Rules of English: That’s An Impossibility

Last Updated on: 30th November 2021, 09:17 pm

You know, I’ve been doing some work with a guy at the literacy centre. When I started, I was brought in to teach him JAWS. Within a couple of minutes, I realized that he didn’t know how to type! So we started typing drills…and learned that he had a lot of issues with spelling. And through this, I have done a lot more thinking about the English language, and how goddamn stupid it is.

How in Christ do you teach someone who needs hard, fast rules to follow, a language that follows no rules? It honestly does not. Even small words are not a guarantee of simplicity. Take “the” for instance. It is the simplest word ever, but it breaks all rules it could hope to stick to. The th doesn’t sound like th, and the e doesn’t sound like either the long e or the short one. What the hell is that? How can I teach the word “the” when it makes no sense?

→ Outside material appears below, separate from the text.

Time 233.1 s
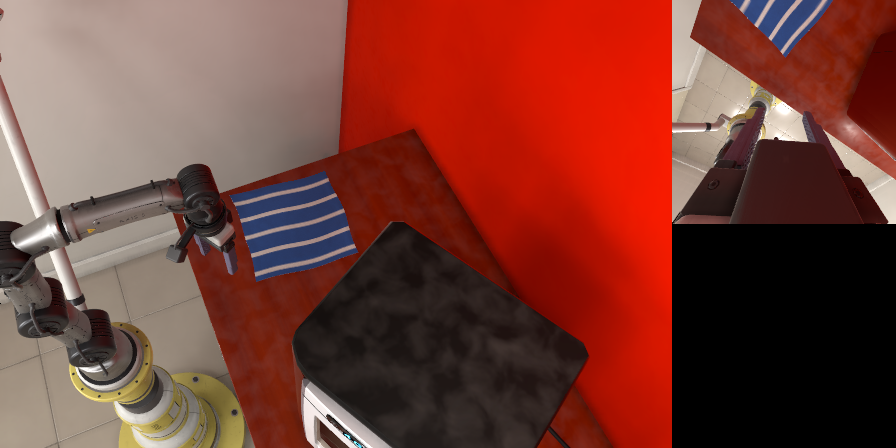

People have told me that I’m better to just get him to memorize lists of words. But what do you do if he has poor memory-retention? My dream was if I gave him enough rule sets, eventually the procedural memory part of the brain would take over, and he would be able to reason out any word. That dream was swiftly shattered by the English language. Just look at this example:

Hints on pronunciation for foreigners  
George Bernard Shaw  
I take it you already know  
of tough and bough and cough and dough.  
Others may stumble, but not you,  
On hiccough, thorough, laugh and through.  
Well done! And now you wish, perhaps,  
To learn of less familiar traps.  
Beware of heard, a dreadful word  
That looks like beard and sounds like bird.  
And dead-it’s said like bed, not bead.  
For goodness sake, don’t call it deed!  
Watch out for meat and great and threat.  
They rhyme with suite and straight and debt.  
A moth is not a moth in mother,  
Nor both in bother, broth in brother,  
And here is not a match for there,  
Nor dear and fear for pear and bear.  
And then there’s dose and rose and lose  
Just look them up–and goose and choose.  
And cork and work and card and ward.  
And font and front and word and sword.  
And do and go, then thwart and cart.  
Come, come I’ve hardly made a start.  
A dreadful language? Man alive,  
I’d mastered it when I was five!

Or how about this set of sentences.

1) The bandage was wound around the wound.  
2) The farm was used to produce produce.  
3) The dump was so full that it had to refuse more refuse.  
4) We must polish the Polish furniture.  
5) He could lead if he would get the lead out.  
6) The soldier decided to desert his dessert in the desert.  
7) Since there is no time like the present, he thought it was time to  present the present.  
8) A bass was painted on the head of the bass drum.  
9) When shot at, the dove dove into the bushes.  
10) I did not object to the object.  
11) The insurance was invalid for the invalid.  
12) There was a row among the oarsmen about how to row.  
13) They were too close to the door to close it.  
14) The buck does funny things when the does are present.  
15) A seamstress and a sewer fell down into a sewer line.  
16) To help with planting, the farmer taught his sow to sow.  
17) The wind was too strong to wind the sail.  
18) Upon seeing the tear in the painting I shed a tear.  
19) I had to subject the subject to a series of tests.
20) How can I intimate this to my most intimate friend?

Yeah, that makes a lot of sense. How about no?